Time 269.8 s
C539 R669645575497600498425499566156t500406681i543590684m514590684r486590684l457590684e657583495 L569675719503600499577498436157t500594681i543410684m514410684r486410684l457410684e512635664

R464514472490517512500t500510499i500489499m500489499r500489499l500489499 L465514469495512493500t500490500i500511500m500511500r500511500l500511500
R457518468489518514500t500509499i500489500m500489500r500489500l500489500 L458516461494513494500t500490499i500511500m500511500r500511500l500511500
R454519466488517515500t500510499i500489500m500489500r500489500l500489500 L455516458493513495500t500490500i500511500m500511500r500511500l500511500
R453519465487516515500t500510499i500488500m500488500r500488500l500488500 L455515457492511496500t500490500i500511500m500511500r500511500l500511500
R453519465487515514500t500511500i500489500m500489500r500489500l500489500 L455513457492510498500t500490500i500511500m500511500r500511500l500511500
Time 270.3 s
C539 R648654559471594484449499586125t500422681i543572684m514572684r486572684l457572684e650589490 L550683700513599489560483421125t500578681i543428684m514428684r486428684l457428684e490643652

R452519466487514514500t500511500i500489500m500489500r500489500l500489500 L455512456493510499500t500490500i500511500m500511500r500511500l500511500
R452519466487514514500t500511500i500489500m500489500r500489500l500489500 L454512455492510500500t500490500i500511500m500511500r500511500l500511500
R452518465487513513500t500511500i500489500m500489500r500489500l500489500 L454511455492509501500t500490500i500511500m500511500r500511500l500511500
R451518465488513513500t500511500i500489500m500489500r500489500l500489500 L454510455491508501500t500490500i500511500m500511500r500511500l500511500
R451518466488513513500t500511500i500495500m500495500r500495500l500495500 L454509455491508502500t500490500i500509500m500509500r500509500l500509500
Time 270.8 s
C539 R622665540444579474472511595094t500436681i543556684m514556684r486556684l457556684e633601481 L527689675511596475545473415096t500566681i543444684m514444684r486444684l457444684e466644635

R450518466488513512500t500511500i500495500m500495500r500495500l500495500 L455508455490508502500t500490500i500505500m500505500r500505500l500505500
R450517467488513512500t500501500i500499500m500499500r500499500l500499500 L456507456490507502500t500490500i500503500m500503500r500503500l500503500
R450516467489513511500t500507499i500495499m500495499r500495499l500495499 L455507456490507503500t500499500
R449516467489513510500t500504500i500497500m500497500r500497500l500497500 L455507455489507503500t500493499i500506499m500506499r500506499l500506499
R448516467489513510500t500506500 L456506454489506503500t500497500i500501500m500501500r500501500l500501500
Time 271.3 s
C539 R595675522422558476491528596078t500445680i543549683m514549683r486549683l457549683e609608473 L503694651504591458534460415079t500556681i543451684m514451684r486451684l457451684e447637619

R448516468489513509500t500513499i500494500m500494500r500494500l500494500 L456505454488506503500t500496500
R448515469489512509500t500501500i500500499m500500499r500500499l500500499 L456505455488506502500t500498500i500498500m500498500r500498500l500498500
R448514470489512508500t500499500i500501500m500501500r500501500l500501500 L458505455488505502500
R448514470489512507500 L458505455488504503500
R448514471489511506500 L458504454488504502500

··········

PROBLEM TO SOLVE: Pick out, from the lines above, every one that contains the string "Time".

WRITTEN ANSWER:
Time 269.8 s
Time 270.3 s
Time 270.8 s
Time 271.3 s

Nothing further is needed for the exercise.